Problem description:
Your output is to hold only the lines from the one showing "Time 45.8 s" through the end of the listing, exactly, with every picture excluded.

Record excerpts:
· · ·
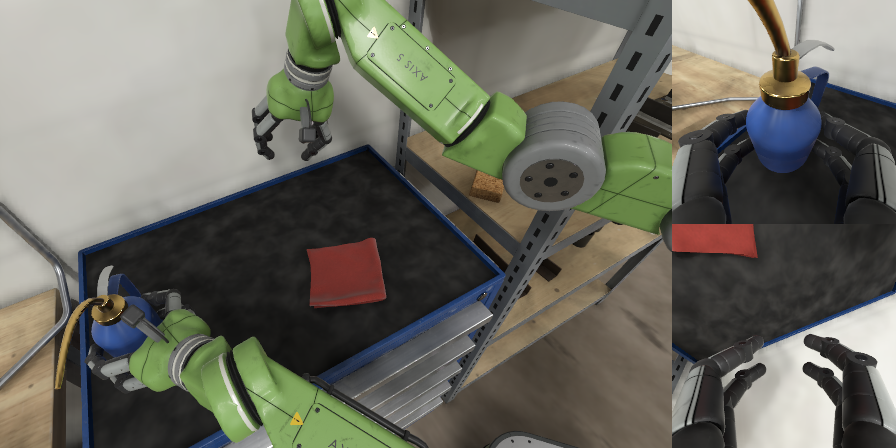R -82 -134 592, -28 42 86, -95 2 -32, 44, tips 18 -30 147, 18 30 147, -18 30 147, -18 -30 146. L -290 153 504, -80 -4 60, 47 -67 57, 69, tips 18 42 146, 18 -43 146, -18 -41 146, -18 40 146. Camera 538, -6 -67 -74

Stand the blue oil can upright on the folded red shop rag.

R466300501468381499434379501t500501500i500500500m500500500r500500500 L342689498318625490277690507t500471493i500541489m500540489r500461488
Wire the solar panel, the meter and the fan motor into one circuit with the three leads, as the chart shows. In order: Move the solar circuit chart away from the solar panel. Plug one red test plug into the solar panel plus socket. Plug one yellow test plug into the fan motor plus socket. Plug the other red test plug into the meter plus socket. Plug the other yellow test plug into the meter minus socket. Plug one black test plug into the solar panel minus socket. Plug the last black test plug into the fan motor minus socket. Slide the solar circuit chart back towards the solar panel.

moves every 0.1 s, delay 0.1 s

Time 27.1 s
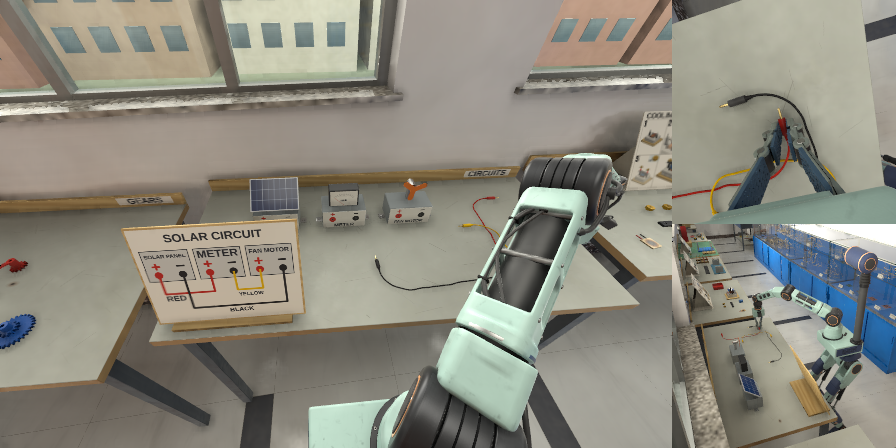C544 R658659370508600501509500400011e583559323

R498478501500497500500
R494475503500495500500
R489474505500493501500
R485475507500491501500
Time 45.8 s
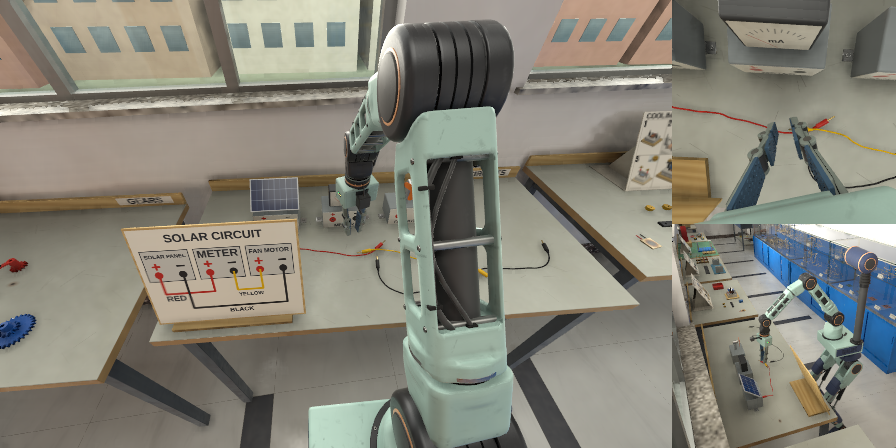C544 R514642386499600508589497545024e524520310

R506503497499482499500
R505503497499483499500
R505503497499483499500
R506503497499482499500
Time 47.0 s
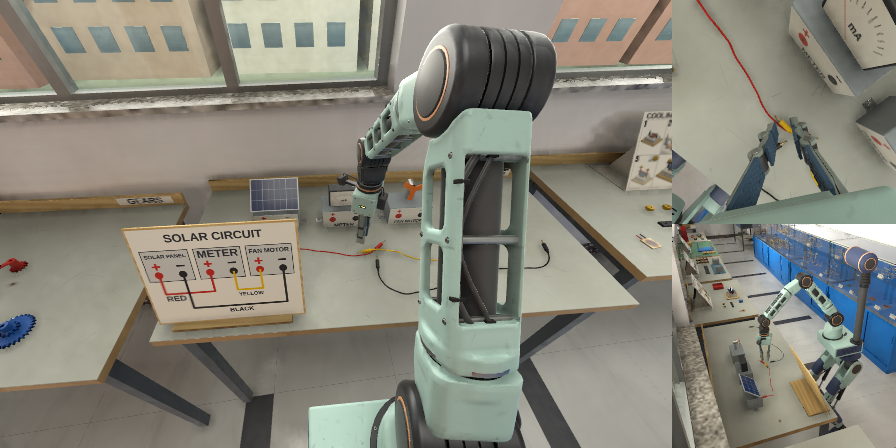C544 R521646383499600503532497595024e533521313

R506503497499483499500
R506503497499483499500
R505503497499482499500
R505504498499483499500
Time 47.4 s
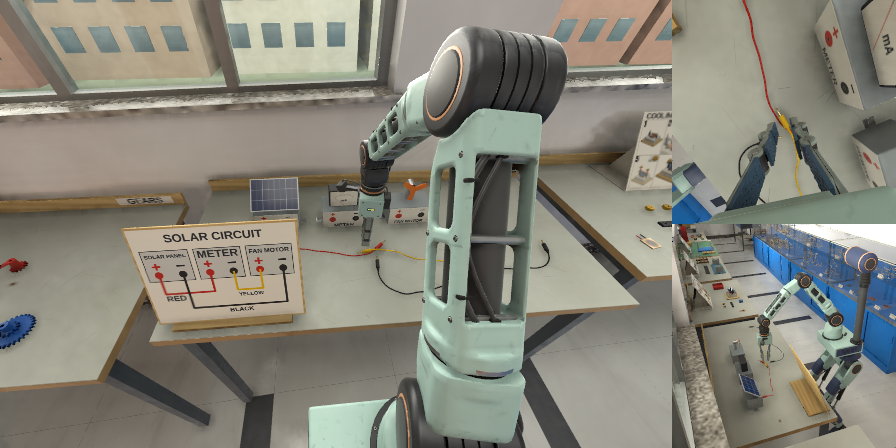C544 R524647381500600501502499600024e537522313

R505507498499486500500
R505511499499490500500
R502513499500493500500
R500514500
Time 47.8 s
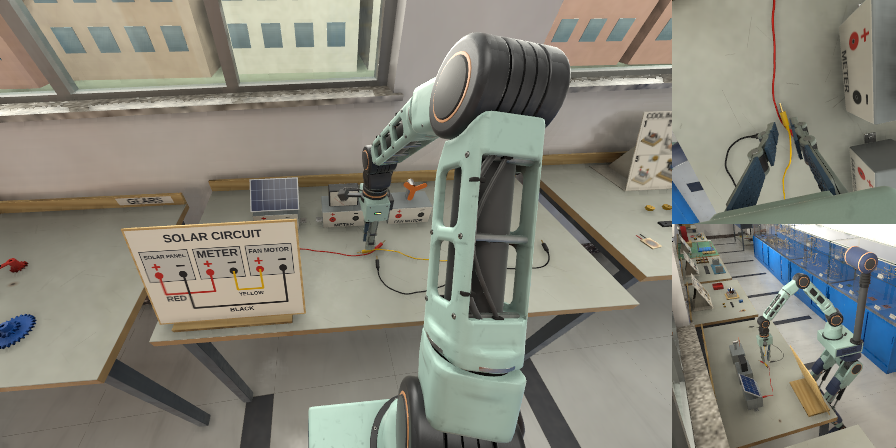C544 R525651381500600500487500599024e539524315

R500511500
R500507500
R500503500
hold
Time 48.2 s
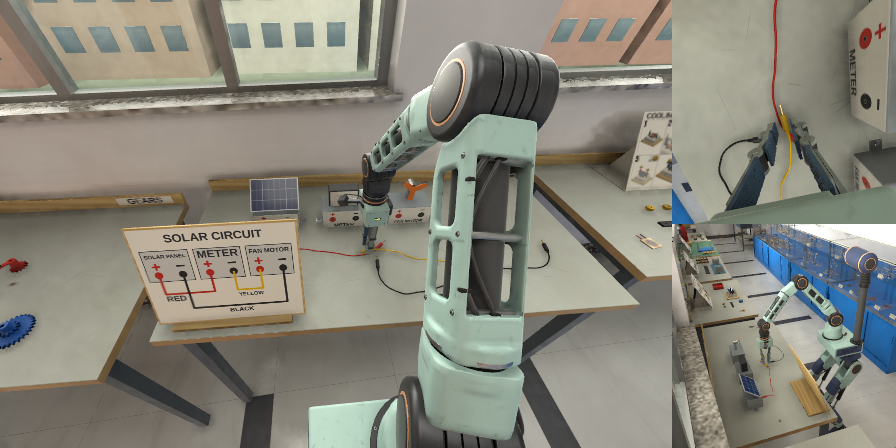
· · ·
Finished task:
Time 45.8 s
C544 R514642386499600508589497545024e524520310

R506503497499482499500
R505503497499483499500
R505503497499483499500
R506503497499482499500
Time 47.0 s
C544 R521646383499600503532497595024e533521313

R506503497499483499500
R506503497499483499500
R505503497499482499500
R505504498499483499500
Time 47.4 s
C544 R524647381500600501502499600024e537522313

R505507498499486500500
R505511499499490500500
R502513499500493500500
R500514500
Time 47.8 s
C544 R525651381500600500487500599024e539524315

R500511500
R500507500
R500503500
hold
Time 48.2 s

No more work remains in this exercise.